Partitioning for query performance in Hadoop - Time & Space Complexity
When we use partitioning in Hadoop, we split data into parts to speed up queries.
We want to know how this splitting affects the time it takes to run queries.
Analyze the time complexity of the following code snippet.
-- Example of reading data with partition pruning
SELECT * FROM sales
WHERE year = 2023 AND region = 'US';
-- Data is stored in folders by year and region
-- Hadoop reads only matching partitions
This code reads only the partitions for year 2023 and region US, skipping others.
Identify the loops, recursion, array traversals that repeat.
- Primary operation: Scanning data files in selected partitions.
- How many times: Once per relevant partition, not all data.
When data grows, partitioning lets queries skip irrelevant parts.
| Input Size (n) | Approx.
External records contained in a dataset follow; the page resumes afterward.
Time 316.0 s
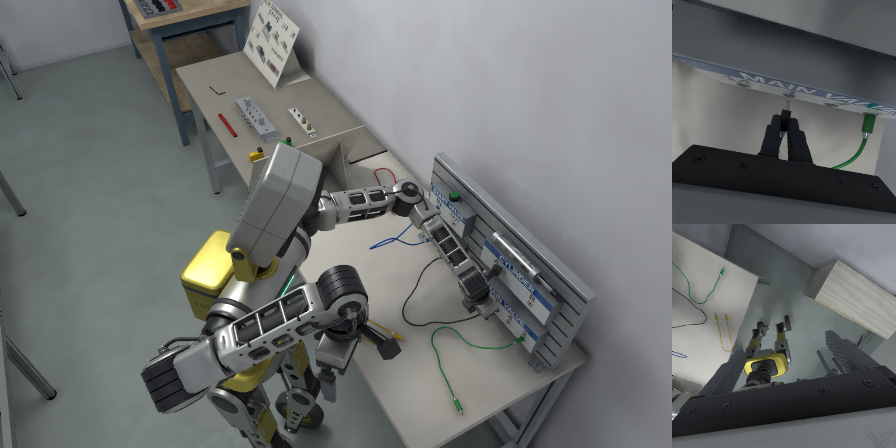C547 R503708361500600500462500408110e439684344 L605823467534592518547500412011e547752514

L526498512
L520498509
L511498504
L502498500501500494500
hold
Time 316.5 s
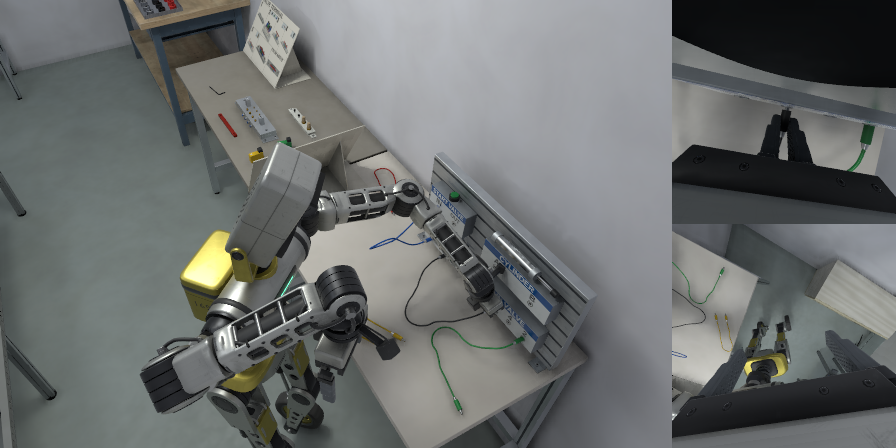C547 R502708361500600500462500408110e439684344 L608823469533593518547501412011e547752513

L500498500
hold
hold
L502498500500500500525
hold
Operations |
|---|---|
| 10 partitions | Scan 1-2 partitions |
| 100 partitions | Scan 1-2 partitions |
| 1000 partitions | Scan 1-2 partitions |
Pattern observation: The work stays about the same because only needed partitions are scanned.
Time Complexity: O(k)
This means the query time grows with the number of partitions scanned, not total data size.
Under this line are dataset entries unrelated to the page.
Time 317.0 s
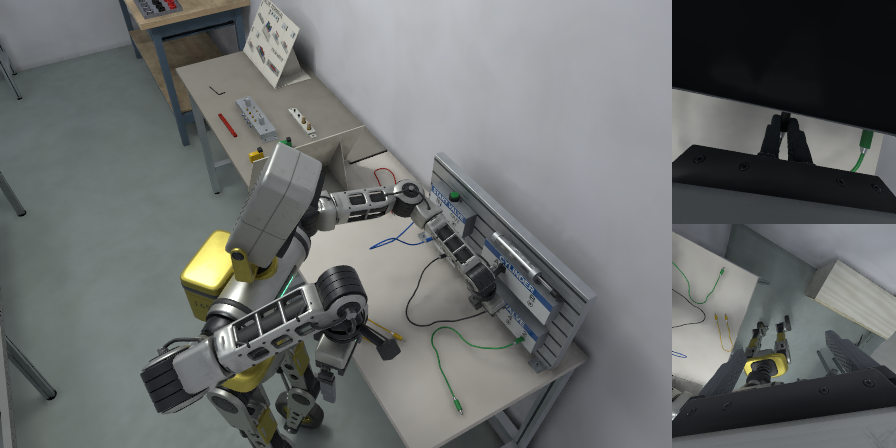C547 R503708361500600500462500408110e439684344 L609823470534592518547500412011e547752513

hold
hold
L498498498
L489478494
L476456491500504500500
[X] Wrong: "Partitioning always makes queries run in constant time regardless of data."
[OK] Correct: If the query filters are not on partition keys, all partitions may be scanned, so time grows with data.
Understanding partitioning time helps you explain how big data queries stay fast by reading less data.
"What if we changed the query to filter on a non-partitioned column? How would the time complexity change?"